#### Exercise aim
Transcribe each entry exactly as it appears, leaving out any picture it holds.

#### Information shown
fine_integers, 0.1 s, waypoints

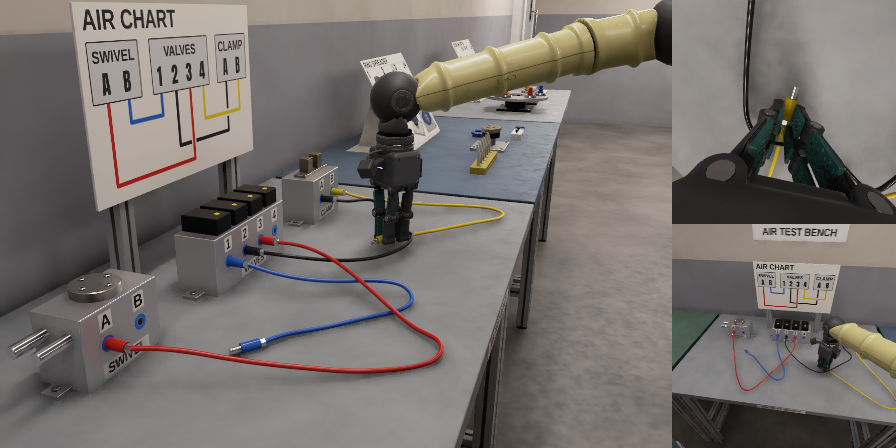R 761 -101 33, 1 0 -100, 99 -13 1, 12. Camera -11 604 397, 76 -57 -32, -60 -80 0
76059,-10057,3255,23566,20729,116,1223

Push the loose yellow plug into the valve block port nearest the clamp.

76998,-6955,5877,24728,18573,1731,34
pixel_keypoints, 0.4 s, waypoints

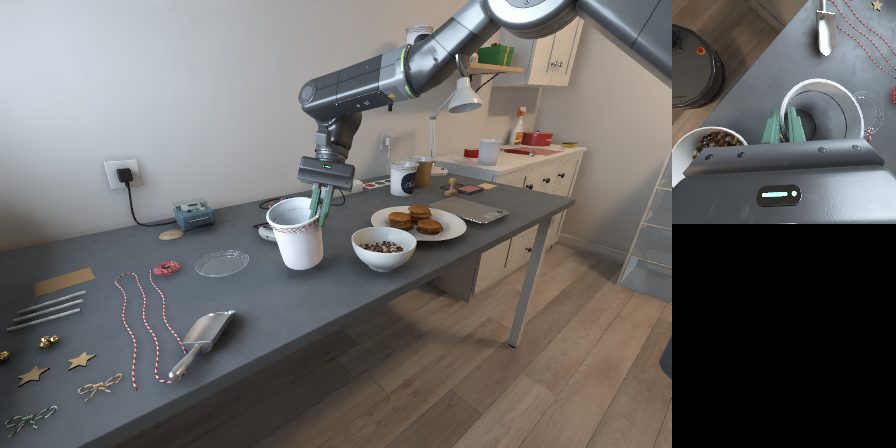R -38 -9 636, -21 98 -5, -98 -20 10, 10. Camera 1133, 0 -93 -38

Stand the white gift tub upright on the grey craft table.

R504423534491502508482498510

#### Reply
fine_integers, 0.1 s, waypoints

R 761 -101 33, 1 0 -100, 99 -13 1, 12. Camera -11 604 397, 76 -57 -32, -60 -80 0
76059,-10057,3255,23566,20729,116,1223

Push the loose yellow plug into the valve block port nearest the clamp.

76998,-6955,5877,24728,18573,1731,34
pixel_keypoints, 0.4 s, waypoints

R -38 -9 636, -21 98 -5, -98 -20 10, 10. Camera 1133, 0 -93 -38

Stand the white gift tub upright on the grey craft table.

R504423534491502508482498510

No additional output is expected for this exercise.